主讲人:王立联 新加坡南洋理工大学教授
时间:2022年11月12日14:30
地点:腾讯会议 293 485 036
举办单位:数理学院
内容介绍:Spectral methods typically use global orthogonal polynomials/functions as basis functions which enjoy high-order accuracy and gain increasingly popularity in scientific and engineering computations. In most applications, spectral methods are employed in spatial discretizations but low-order schemes are used in time discretisations. This may create a mismatch of accuracy in particular for problems with evolving dynamics that require high-resolution in both space and time, e.g., oscillatory wave propagations. In this talk, we conduct eigenvalue analysis for the spectral discretization matrices for initial value problems based on the Legendre dual-Petrov-Galerkin spectral method (LDPG).
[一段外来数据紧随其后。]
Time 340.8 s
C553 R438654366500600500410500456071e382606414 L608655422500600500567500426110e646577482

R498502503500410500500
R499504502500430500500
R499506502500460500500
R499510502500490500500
While the spectrum of second-order derivative operators for boundary value problems are well understood, the spectrum of spectral approximations of initial value problems are far under explored. Here, we precisely characterise the eigen-pairs of the spectral discretisation matrices through the generalized Bessel polynomials. Such findings have much implication in, e.g., theoretical foundation of time spectral methods, stability of explicit time discretisations of spectral methods for hyperbolic problems and parallel-in-time algorithms among others. We also introduce effective matrix decomposition algorithms to alleviate the burden of the extra works for spectral methods in time. This talk is based on joint works with Desong Kong (Central South China University), Jie Shen (Purdue University) and Shuhuang Xiang (CSU).